Reputation: 1205
Thing is: I have a webcrawler framework, and independent modules that implement this framework. All of these modules capture news from news specific websites.
In the framework there are 2 unpredictable errors which are: IOException, and SocketTimeoutException. For obvious reasons (The website may be offline, and/or under maintenance)
Thing is: In a specific website (THIS one) I get random IOExceptions all the time. I tried predicting it, but I still don't know why I'm getting this error.
I figured it was from bombing it with requests during test phase. It is not, since in 2 or 3 days without sending another requisition it still throws me the error.
In a nutshell: The site do not require authentication, and it randomly throws 403. RANDOMLY
Since 403 can be multiple different errors, I'd like to see what is the specific problem with my application.
If I could get which 403 it i, I could try and work around it. (403.1, 403.2, ..., 403.n)
//If you guys want the code, it's a basic Jsoup get.
//(I have also tried it with native API,
//and still get the same random 403 errors)
//Note that I also tried it with no redirection, and still get the error
Document doc = Jsoup
.connect("http://www.agoramt.com.br/")
.timeout(60000)
.followRedirects(true)
.get();
//You may criticize about the code. But this specific line is the one
//that throws the error. And it doesn't randomly do that to other 3k
//site connections. That's why I want to get the specifics from the 403
Upvotes: 1
Views: 390
Reputation: 60958
I have little idea what Jsoup is, but I suggest you read up on HttpURLConnection.getErrorStream(). This method will allow you to read the error document. Access to the header fields of the error document should be possible after a failed connection as well, the way you usually access header fields. Together, these two (body and header) will provide you with all the information which the server supplies.
Upvotes: 0
Reputation: 9905
To piggy-back on what a couple others have said, is it possible your crawler is being recognized and treated as a network scanner or penetration tool?
Upvotes: 0
Reputation: 2841
In the design of a webcrawler, unexpected outages and error codes should be accounted for.

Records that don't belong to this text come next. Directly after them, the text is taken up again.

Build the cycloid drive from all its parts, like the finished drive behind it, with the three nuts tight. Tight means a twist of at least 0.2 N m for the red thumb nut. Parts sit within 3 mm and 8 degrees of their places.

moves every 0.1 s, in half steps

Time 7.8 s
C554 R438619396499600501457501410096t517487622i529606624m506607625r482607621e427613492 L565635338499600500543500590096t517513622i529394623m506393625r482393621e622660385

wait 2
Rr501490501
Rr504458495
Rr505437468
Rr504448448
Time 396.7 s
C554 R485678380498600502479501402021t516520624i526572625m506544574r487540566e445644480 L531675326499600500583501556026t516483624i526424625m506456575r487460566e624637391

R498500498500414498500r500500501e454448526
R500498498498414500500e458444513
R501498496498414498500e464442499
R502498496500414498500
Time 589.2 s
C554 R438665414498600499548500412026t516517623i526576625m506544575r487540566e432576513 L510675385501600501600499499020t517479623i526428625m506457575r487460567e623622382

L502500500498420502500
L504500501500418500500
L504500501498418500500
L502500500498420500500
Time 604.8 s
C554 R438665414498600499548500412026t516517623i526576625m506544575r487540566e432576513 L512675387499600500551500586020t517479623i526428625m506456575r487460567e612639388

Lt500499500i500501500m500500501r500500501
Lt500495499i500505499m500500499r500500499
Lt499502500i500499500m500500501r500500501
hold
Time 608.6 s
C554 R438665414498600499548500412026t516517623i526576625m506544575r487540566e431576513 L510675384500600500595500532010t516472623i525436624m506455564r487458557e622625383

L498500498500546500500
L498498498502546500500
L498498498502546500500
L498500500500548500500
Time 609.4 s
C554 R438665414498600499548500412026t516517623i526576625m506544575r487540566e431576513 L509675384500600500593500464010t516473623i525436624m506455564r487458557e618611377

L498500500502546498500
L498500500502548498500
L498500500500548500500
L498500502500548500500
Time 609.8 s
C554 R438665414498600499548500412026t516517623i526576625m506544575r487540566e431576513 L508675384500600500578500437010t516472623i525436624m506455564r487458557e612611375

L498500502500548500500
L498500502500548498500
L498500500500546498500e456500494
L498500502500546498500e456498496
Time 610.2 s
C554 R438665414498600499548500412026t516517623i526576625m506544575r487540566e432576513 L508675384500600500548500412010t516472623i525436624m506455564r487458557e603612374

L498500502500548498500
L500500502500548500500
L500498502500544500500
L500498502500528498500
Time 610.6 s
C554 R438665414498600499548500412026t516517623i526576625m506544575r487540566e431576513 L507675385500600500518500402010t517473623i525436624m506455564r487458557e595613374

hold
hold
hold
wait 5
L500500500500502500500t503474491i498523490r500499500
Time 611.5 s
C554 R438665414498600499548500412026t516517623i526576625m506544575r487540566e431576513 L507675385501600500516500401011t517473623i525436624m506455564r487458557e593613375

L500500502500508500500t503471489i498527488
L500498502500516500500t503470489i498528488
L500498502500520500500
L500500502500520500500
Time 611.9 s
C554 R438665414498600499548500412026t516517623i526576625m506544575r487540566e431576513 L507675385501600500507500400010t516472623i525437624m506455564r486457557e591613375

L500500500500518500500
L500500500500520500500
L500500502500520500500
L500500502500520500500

Keep a queue of sites that had a failure last time so that after a period of time, the webcrawler can retry the request.
Upvotes: 1
Reputation: 81
maybe try adding index.php to the end (or what ever the main homepage for the site is.. index.html, etc..)
I am unsure if this will help solve your problem however. I use a Connection class that I found somewhere, which basicly says as one of the posts above said (emulates the Headers of a web browser, so say... it appears like it is coming from FireFox, instead of what ever the java default is).
I guess it is worth a shot.
Upvotes: 0
Reputation: 503
It could be a faulty internet connection at the site, it could have code to try to stop spiders. There could be a weird proxy server in the way.
Upvotes: 0
Reputation: 2425
A server may return a 403 on a whim. You are not expected to resolve this on your end except to respect the server's wishes not to let you in. You may try to read the response body for details provided by the server, but that's probably all you'll get. The 403.n error codes you are looking for, I believe, is an IIS-specific feature and the site you pointed out seems to be serving with nginx, so don't expect to get those.
If your webcrawler randomly gets a 403 but a regular web browser (from the same IP) never gets a 403 then the best I could suggest is for you to make your webcrawler request headers look exactly like what a regular web browser would send. Whether that is proper behavior for a polite webcrawler is a different discussion.
Upvotes: 3
Reputation:
What the problem may be, is that there is a folder that you can get to, your program wants to read all the files on the site, but the webserver gives a 403 error, and will probably kill the socket. This is what i'm thinking, without code, I can't tell its a programmatical error or just the configuration of the webserver.
Upvotes: 0